Qantas CEO Geoff Dixon stunned the world’s major tourism wholesalers who met in Brisbane this week by attacking Virgin Blue’s impending introduction of small Embraer E-jets.

Instead he argued that its use of turbo-prop Q400s would “work amazingly well with about 20-30% lower costs against the potential of the Embraer which Virgin is bringing in.”

What the?

There isn’t even a third world or developing market left which hasn’t embraced the use of new fangled light weight jets versus turbo props for secondary regional routes.

Qantas has sunk several hundred million dollars into a long, thin misery tube called the Q400 (made by Canada’s Bombardier company) believing that it has some automatic call on a market segment that hasn’t been challenged by the speed or smoother altitudes available to jets since Ansett disgraced itself with a stuffy little jet, also from Bombardier, called the CRJ-200.

It is true that the Q400 uses less fuel than any jet over short distances.

But Qantas imposes the turbo-props on its regional monopoly over longer distances, even Canberra-Brisbane. Virgin Blue’s CEO, Brett Godfrey, says route number one for the E-jets will be Brisbane-Hobart, and we hear that Adelaide to Perth, and 16 other routes where not even Qantas would try to get away with a turbo-prop, will not be far behind.

Somehow, Qantas is missing the point of a multi-billion dollar attack on what were cash cow smaller town routes where people were supposed to tolerate longer journeys and hours wasted making connections on trips that will now be done non-stop.

An airline insider of note has written to Crikey blowing the cover on customer dissatisfaction with Qantas/Jetstar following the bagging it copped in the latest Choice survey.

The person says:

Qantas’ own research, conducted regularly by ANOP, and
which I have seen copies of, over the years, comes up with very similar results.

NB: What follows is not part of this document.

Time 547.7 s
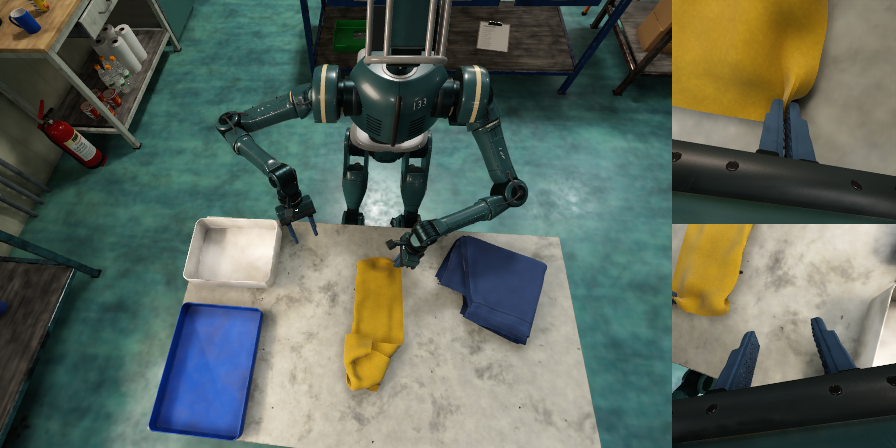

The simple fact is that if you work for any reasonably sized Australian organization, fly domestically quite a bit, then do some international flying, plus put any value in their Frequent Flyer scheme, then who else can you fly?

Add to this the incredibly tough deals that Qantas does with Corporates (excluding the two Chairman’s Club free memberships for the Chairman and CEO, plus a heap of Captains Club memberships for senior execs) that “punishes” them financially if they don’t reach certain revenue targets, and you have business that has to “walk in the door”; and all this in an
Australian domestic corporate business market worth between $5 and $6 billion!

That equates to a virtual monopoly of the Oz domestic market, plus the same on the Trans-Pacific, (an over 75% market share) given you have over 80% of their EBIT profits.

You’d think the ACCC would have a very close look at these “tied” domestic and international travel agreements, but the word from them (from a “deep throat” source) is that they are not game to take on Qantas; due to the support from “Dear Leader” in Canberra.

People who answered the Choice style surveys, and haven’t flown on anyone other than Qantas, do so for the above reasons, and therefore still rank them as quite okay, as they usually haven’t flown SIA, Cathay Pacific or Emirates and wouldn’t know how far ahead of Qantas they are.